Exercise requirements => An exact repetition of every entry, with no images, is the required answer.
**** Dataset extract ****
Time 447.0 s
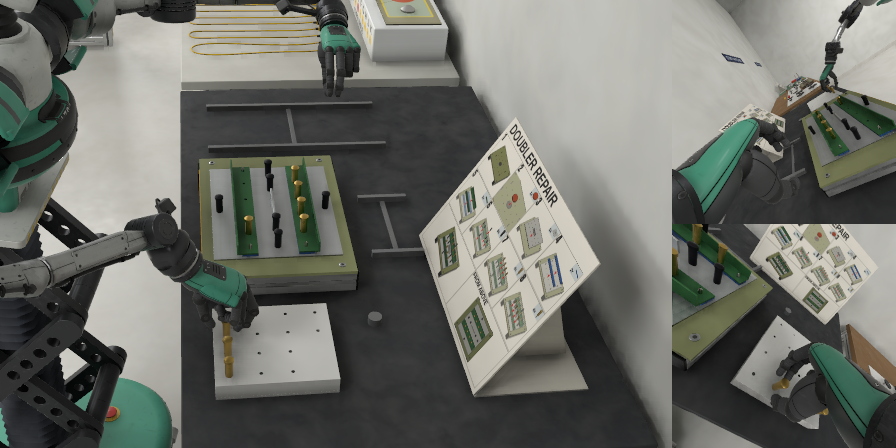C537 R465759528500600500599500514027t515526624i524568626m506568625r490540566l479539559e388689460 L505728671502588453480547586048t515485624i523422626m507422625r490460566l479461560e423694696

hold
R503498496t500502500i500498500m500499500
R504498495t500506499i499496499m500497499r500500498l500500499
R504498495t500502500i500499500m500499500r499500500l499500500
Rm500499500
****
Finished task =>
Time 447.0 s
C537 R465759528500600500599500514027t515526624i524568626m506568625r490540566l479539559e388689460 L505728671502588453480547586048t515485624i523422626m507422625r490460566l479461560e423694696

hold
R503498496t500502500i500498500m500499500
R504498495t500506499i499496499m500497499r500500498l500500499
R504498495t500502500i500499500m500499500r499500500l499500500
Rm500499500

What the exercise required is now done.